The "broken windows" tactic aims to stop violence before it has a chance to escalate, but critics say it has fostered an environment for police brutality.Scott Olson/Getty Images

Concerns also have been raised about school districts' use of the 1033 program, which allows the Defense Department to send military equipment to local governments and came under scrutiny during the protests over Brown's death in Ferguson, Missouri. At least 20 school districts reportedly have been involved in the program.

Canady argues that military equipment doesn’t necessarily mean tanks, but the sort of firearms that could be crucial for officers to have in case of a school shooting like Columbine.

“Most schools, most of these officers, are never going to face one of these shootings, but they have to be prepared in the event that this does happen,” Canady says, pointing to the school resource officer credited with ending a 2013 shooting at Colorado’s Arapahoe High School.

The 2012 shooting at Sandy Hook Elementary School in Newtown, Connecticut, brought the issue of police presence in schools back into the national spotlight, and President Barack Obama proposed funding for schools to hire law enforcement officers, drawing concern from civil rights advocates about the policing of students.

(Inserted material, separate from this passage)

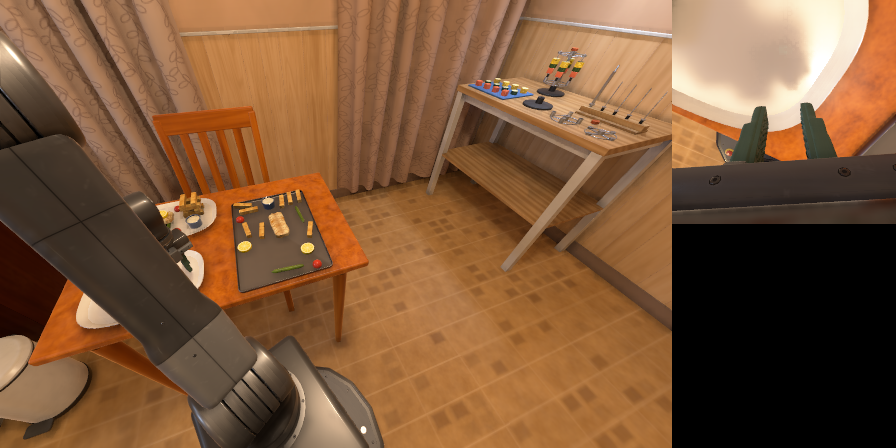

In 2013, the Department of Justice announced nearly $45 million in grants to fund hundreds of school resource officer positions across the country, with Attorney General Eric Holder saying "all possible steps" should be taken to keep kids safe "in the wake of past tragedies."

But some still wonder whether tragedies like Sandy Hook justify the need for a greater police presence in schools.

“We need to question whether or not you need school resource officers to keep a school safe,” Thurau says. “The belief that a single SRO will stop an attack like Newtown is something that even the police question.”

And without proper training and standards for school resource officers, it’s not just students who suffer.

“You are setting police up [for criticism] when you don’t prepare them, and when you don’t explain to them that the goal is to keep these kids in schools,” Thurau says.

Corrected on Feb. 3, 2015: This story has been updated to correct the time frame in which federal officials issued a letter to school administrators.